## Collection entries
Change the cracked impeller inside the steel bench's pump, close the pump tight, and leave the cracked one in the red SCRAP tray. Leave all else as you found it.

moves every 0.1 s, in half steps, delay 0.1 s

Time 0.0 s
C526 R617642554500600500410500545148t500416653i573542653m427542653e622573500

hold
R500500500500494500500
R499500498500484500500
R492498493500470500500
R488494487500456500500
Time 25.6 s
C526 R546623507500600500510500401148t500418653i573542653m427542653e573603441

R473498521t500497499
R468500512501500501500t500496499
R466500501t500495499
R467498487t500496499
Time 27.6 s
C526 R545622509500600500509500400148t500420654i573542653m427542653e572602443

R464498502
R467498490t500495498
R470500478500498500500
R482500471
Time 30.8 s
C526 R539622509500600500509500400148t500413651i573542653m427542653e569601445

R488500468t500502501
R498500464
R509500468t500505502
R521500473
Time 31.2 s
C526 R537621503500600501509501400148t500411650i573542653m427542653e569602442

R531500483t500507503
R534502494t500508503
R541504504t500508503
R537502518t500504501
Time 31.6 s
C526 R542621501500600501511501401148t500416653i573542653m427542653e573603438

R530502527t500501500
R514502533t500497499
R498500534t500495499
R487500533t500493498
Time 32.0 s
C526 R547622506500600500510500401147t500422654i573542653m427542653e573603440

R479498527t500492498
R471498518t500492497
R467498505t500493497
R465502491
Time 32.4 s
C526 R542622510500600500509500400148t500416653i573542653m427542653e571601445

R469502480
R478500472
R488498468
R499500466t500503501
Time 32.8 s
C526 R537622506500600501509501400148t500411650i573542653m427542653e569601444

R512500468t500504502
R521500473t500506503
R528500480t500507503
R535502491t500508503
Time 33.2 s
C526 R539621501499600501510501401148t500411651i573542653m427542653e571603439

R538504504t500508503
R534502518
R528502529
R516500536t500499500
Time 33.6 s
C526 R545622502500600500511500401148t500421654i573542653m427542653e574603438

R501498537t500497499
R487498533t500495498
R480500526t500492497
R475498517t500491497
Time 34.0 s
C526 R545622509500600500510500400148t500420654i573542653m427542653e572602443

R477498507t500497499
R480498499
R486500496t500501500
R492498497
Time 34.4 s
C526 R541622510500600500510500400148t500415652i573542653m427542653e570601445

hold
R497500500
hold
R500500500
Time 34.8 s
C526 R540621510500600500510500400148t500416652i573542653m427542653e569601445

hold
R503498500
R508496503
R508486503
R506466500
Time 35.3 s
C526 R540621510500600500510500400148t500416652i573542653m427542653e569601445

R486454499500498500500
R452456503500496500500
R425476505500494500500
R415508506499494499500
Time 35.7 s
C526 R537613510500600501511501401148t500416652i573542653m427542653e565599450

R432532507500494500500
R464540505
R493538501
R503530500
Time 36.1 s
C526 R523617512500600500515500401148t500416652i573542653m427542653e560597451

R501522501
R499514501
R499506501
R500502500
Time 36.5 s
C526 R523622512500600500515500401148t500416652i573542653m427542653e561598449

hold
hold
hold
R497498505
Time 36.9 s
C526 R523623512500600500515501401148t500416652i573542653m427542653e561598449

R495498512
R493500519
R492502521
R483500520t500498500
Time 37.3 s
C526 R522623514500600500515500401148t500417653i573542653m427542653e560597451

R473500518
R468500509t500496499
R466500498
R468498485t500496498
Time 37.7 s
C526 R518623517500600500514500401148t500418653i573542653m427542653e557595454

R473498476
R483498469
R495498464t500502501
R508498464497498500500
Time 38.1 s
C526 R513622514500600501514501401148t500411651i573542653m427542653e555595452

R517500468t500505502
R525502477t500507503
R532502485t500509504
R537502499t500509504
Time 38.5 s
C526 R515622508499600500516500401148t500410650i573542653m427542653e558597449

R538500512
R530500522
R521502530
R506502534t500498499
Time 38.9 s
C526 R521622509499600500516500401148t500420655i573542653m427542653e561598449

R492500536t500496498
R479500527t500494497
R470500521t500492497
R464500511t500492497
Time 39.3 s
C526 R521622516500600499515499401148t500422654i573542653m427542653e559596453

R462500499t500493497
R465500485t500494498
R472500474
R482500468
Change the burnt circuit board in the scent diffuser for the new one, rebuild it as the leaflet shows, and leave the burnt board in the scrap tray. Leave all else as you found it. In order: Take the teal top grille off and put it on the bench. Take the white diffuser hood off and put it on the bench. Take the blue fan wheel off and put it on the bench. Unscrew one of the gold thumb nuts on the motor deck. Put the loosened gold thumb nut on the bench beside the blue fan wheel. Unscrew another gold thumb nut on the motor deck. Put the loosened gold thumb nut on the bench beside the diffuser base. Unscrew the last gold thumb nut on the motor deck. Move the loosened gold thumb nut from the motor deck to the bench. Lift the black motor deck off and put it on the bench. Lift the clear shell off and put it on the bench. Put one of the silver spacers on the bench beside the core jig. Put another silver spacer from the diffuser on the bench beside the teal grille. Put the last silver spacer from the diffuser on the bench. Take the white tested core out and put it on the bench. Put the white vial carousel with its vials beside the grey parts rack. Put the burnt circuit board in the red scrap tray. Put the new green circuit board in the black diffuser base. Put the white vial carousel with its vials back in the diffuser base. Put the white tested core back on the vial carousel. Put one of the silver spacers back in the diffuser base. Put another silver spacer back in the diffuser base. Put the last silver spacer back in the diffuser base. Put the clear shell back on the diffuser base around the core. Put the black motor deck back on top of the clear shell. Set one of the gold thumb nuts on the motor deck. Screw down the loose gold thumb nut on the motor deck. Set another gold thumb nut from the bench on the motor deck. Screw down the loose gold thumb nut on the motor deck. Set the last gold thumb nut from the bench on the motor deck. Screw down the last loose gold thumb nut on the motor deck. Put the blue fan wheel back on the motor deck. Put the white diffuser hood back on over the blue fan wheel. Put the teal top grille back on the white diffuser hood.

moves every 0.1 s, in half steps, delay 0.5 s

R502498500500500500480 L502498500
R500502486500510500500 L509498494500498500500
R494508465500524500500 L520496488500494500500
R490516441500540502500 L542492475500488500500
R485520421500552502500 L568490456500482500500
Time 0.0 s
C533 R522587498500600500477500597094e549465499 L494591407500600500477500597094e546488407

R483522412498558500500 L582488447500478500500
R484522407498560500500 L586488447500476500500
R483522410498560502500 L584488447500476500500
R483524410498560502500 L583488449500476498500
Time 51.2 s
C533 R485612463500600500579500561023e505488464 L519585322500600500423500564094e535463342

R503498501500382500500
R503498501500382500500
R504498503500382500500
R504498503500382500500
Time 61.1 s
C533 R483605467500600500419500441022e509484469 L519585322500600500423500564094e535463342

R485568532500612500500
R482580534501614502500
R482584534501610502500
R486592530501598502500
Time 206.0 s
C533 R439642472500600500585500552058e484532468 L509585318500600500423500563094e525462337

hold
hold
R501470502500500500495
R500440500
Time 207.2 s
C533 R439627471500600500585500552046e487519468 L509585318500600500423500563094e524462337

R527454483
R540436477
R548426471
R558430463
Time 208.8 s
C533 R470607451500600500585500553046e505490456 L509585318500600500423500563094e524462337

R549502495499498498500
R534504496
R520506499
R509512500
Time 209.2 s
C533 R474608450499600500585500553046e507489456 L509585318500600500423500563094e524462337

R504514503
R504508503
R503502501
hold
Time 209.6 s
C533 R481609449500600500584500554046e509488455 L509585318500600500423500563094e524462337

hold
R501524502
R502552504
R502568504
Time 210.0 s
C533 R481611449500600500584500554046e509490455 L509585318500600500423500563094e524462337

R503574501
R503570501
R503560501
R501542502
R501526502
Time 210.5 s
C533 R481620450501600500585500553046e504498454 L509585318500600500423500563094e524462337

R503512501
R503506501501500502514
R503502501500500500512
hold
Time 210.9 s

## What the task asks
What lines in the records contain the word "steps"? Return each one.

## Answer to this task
moves every 0.1 s, in half steps, delay 0.1 s
moves every 0.1 s, in half steps, delay 0.5 s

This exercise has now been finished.